The Night She Disappeared by Lisa Jewell

60

June 2017

Tallulah doesn’t know how long she’s been down here. The last time she switched on her phone before it finally ran out of charge, it was ten forty-eight on Saturday night. It feels as if another six hours at least have passed since then. It must be early on Sunday morning, more than twenty-four hours since she drank the drugged hot chocolate given to her by Scarlett’s mother. Twenty-four hours since whatever happened, happened. The thing that happened when Zach threatened to take her baby away. The thing that means Zach is dead.

She closes her eyes again and then again, trying to bring that moment back into focus – and it never does. She’s sure it was Scarlett who did it. She sees the metal lump in Scarlett’s hands. She sees Zach on the floor. But then she feels the thrum of her own adrenaline around her own body, the thump of her own heart under her own rib cage and she doesn’t know what happened just before. Just before.
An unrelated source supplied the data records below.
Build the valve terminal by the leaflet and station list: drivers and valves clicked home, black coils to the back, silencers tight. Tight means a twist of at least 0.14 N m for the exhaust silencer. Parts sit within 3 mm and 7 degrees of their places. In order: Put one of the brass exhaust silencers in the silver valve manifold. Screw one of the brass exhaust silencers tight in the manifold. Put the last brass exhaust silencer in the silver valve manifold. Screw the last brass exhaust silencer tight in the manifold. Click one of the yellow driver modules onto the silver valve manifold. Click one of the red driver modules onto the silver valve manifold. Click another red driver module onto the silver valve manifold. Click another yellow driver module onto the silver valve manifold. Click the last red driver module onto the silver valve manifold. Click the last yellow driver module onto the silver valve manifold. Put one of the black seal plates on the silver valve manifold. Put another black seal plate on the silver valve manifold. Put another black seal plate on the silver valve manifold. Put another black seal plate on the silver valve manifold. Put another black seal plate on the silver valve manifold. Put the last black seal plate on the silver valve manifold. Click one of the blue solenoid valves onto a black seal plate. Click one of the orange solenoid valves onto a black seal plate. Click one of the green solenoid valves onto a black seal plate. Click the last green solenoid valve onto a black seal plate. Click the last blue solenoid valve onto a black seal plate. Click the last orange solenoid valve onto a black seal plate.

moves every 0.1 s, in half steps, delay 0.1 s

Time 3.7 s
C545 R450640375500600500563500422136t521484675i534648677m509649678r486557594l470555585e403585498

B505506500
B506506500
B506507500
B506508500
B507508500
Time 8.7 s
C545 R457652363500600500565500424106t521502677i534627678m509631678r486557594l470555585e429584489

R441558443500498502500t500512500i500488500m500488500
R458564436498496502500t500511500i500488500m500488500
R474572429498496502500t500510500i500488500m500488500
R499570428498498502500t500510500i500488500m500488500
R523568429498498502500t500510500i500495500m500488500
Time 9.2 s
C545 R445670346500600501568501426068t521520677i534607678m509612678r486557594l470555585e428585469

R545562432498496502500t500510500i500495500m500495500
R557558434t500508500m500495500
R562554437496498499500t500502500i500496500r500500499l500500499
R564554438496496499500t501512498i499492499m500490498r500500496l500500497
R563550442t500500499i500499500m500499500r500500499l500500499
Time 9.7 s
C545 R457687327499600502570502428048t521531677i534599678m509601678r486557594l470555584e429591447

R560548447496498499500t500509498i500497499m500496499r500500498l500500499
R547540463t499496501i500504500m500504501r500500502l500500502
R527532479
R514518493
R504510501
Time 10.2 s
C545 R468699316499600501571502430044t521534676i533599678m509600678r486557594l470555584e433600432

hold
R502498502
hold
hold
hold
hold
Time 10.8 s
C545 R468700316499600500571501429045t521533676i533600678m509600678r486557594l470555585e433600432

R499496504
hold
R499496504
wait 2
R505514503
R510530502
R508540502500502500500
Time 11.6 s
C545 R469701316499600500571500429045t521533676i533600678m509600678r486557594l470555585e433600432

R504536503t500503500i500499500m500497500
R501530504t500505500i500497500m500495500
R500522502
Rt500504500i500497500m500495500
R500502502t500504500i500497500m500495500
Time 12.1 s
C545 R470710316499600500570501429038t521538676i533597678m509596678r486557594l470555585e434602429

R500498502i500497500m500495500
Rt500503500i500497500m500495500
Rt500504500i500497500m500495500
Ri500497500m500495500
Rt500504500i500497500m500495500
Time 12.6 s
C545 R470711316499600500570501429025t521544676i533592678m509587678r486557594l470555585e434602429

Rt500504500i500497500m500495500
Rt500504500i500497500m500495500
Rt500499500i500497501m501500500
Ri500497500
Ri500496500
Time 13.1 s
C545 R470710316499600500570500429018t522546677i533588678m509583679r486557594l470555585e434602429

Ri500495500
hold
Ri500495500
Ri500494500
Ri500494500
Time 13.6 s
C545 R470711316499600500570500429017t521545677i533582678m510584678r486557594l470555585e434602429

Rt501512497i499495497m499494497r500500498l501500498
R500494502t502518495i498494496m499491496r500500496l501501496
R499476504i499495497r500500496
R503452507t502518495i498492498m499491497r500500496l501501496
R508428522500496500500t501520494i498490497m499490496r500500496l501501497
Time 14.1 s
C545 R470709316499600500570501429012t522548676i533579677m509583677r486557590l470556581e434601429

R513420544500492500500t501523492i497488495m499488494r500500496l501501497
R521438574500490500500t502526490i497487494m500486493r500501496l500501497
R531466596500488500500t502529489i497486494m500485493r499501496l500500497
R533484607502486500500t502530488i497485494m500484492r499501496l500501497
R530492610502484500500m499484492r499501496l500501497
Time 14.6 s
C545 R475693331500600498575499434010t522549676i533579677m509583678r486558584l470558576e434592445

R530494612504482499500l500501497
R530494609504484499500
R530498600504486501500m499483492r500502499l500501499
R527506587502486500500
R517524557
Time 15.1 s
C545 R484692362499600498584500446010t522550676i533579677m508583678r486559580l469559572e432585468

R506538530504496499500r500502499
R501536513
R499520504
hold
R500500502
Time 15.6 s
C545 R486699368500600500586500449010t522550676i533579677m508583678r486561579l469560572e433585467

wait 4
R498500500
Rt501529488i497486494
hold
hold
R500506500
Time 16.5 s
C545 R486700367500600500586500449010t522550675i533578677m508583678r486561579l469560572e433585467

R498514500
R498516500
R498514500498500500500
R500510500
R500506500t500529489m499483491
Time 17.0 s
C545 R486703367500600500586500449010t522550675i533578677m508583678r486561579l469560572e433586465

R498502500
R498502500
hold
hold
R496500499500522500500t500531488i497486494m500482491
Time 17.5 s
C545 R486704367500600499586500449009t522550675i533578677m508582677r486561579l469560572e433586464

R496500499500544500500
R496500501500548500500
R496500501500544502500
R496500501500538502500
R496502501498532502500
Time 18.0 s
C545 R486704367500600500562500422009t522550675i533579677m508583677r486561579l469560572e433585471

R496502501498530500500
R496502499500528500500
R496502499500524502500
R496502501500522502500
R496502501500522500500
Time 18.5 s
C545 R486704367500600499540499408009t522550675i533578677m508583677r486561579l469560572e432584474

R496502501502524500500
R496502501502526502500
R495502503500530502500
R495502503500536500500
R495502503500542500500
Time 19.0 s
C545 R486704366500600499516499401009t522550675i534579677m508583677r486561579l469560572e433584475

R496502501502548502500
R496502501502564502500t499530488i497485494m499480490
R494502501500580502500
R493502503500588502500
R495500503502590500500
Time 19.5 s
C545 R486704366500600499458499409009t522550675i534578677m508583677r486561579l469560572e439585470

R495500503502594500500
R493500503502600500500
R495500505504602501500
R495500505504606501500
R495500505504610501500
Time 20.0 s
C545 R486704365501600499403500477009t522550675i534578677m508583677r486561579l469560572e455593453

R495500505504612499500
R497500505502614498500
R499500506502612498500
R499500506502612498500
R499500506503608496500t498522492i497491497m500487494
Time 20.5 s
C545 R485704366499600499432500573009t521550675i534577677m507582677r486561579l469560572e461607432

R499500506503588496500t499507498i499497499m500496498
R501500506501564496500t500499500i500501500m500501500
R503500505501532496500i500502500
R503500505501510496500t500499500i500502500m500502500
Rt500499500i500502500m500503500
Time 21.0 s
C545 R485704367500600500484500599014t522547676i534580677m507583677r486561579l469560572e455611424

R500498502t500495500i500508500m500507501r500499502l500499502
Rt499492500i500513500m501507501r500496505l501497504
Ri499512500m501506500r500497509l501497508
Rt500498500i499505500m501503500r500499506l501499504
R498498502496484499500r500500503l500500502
The fur blanket is wrapped high up her neck; she has made a spider-proof bag out of it, but still she feels the shiver of tiny feet on her flesh. She feels them in the places that the blanket doesn’t cover: her eyes, her nostrils; climbing into her ear canals. She’s needed to go to the toilet for hours now but is holding it, too scared to unwrap herself from her cocoon. She’s thirsty but she doesn’t want to drink the water because it will make her need to go more. She eats the biscuits instead. She hasn’t moved for hours and all her joints ache.

She assumes, because she is alive, because she has been left with food and water and light and a blanket, that she is to be rescued, that she is down here temporarily. But she can’t be sure. The thought of being wrong, the thought that she might die down here, is too much for her brain to process.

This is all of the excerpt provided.